BRIEF DESCRIPTION OF THE SEVERAL VIEWS OF THE DRAWING
[0024] FIG. 1A is a diagrammatic, side view of an office chair with
a synchronous mechanism according to the invention;
[0025] FIG. 1B is a diagrammatic, side view of the office chair in
a loaded condition, with an actuated synchronous mechanism and a
tilted backrest;
[0026] FIG. 2A is an enlarged detail view of the office chair in
the area of the seat, for clarification of the synchronous and
weight-adjusting mechanisms in case of a light weight load from a
light person;
[0027] FIG. 2B is a representation as in FIG. 2A with an actuated
synchronous mechanism;
[0028] FIG. 3A is a detail view of the office chair in the area of
the seat, for clarification of the synchronous and weight-adjusting
mechanisms in case of a high weight load by a heavy person;
[0029] FIG. 3B is a representation as in FIG. 3A with the actuated
synchronous mechanism; and
[0030] FIGS. 4A and 4B are perspective views of a modified version
with partially a exploded housing.
DETAILED DESCRIPTION OF THE DESCRIPTION
[0031] Components with the same effect are provided with the same
reference markers in the figures of the drawing. Referring now to
the figures of the drawing in detail and first, particularly, to
FIGS. 1A and 1B thereof, there is shown a rotating office chair
with a synchronous mechanism. The chair has a backrest 2, a seat 4,
a housing 6 mounted below the seat 4, in which the individual
mechanical components that make up the synchronous mechanism and a
weight-adjusting mechanism are at least partially integrated, as
well as a stanchion 8 that is connected to a non-illustrated foot
component. The rotating office chair is provided with a synchronous
mechanism so that the movement of the seat 4 and the backrest 2 are
coupled to each other. When the backrest 2 is adjusted from the
position shown in FIG. 1A to the position shown in FIG. 1B, the
seat 4 is moved from a generally horizontal position per FIG. 1A
into the position that is tilted diagonally backward. In the
following, the phrase "actuated synchronous mechanism" is
understood to mean a condition in which the backrest 2 is tilted at
least partially backward, and the seat 4 is correspondingly tilted
diagonally backward, as is shown in FIG. 1B.

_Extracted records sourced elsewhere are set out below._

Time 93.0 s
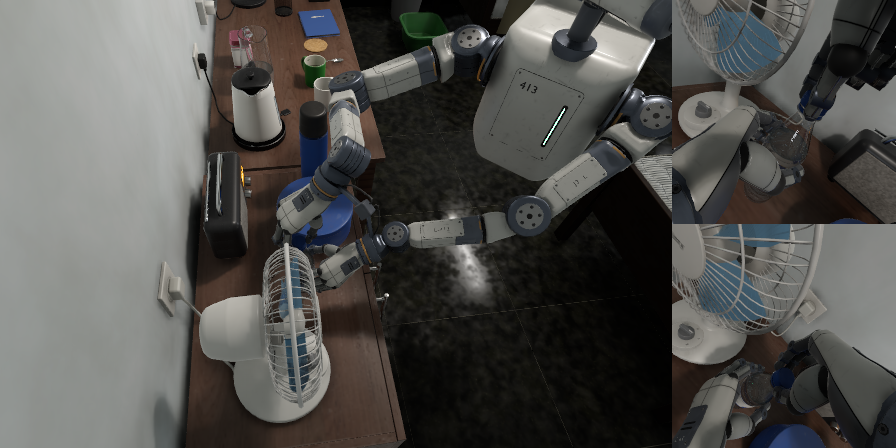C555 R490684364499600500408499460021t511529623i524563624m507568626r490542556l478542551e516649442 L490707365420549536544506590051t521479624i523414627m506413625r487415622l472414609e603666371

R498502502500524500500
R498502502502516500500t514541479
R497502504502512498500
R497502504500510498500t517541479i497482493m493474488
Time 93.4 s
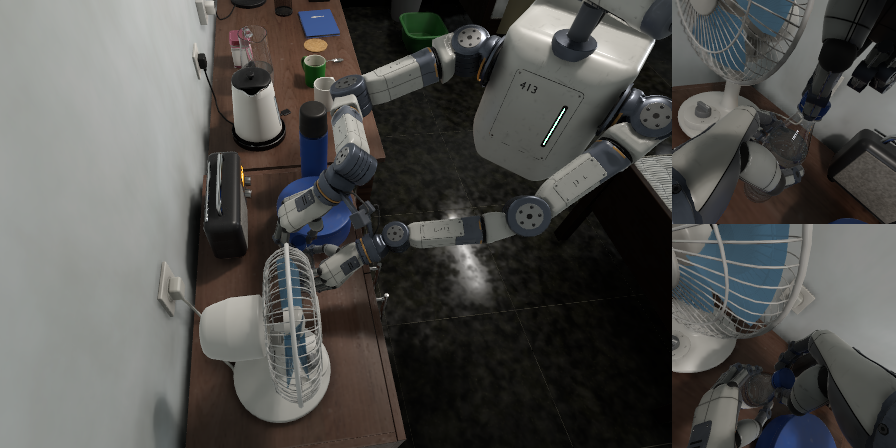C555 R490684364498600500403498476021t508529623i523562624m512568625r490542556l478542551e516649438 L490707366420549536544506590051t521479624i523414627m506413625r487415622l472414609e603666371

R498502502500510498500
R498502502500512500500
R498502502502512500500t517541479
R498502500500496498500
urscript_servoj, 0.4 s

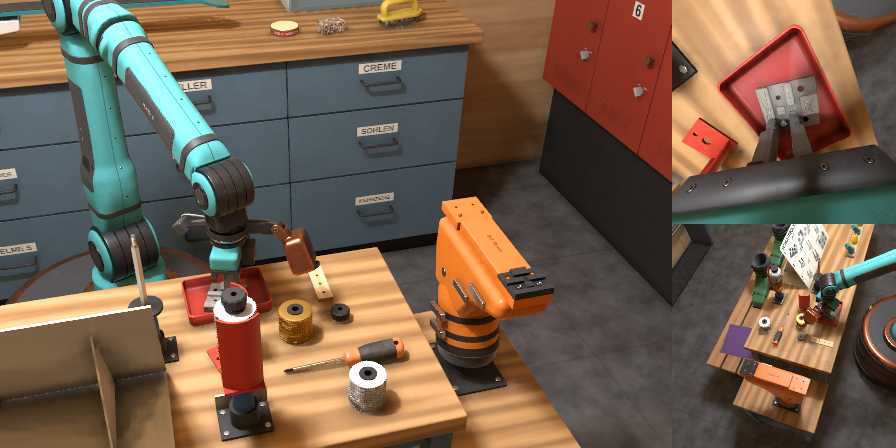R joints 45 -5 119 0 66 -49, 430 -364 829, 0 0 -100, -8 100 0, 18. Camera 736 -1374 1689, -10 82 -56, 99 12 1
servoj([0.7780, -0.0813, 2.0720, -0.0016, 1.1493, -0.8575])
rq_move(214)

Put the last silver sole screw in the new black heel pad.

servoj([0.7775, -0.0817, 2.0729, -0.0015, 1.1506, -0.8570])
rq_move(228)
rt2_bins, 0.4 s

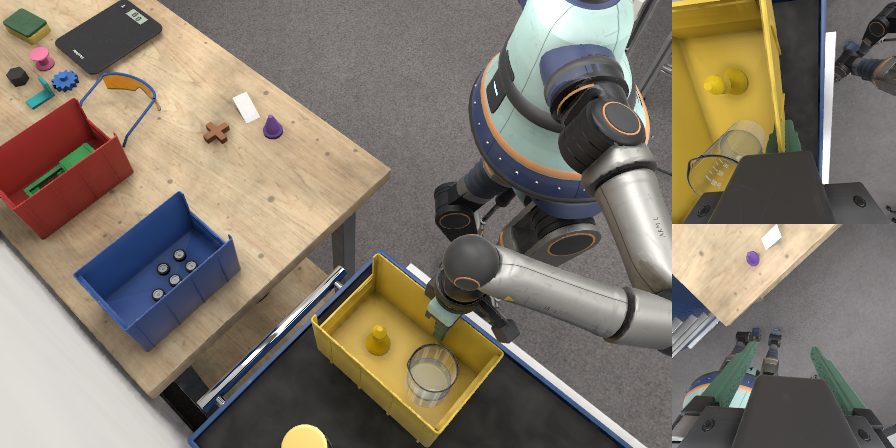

[0032] The synchronous mechanism contains in particular a backrest
support 12 by which the backrest 2 is mounted. The synchronous
mechanism further includes a seat support 14, which supports the
seat 4.
[0033] There are principally different possible solutions for the
configuration of the synchronous mechanism. In the exemplary
embodiment shown, a preferred configuration is indicated. In
general for a synchronous mechanism, the seat support 14 and the
backrest support 12 are connected pivotally or by a sliding
configuration. The connection of the individual elements takes
place at so-called pivoting points. As can be seen in particular in
FIG. 2A through 3B, in the application example the seat support 14
is guided at its front end in a slot 16 on the seat 4 (first
pivoting point). The seat support 14 and the backrest support 12
are rotatably connected to each other about a rotary axis 18 (FIG.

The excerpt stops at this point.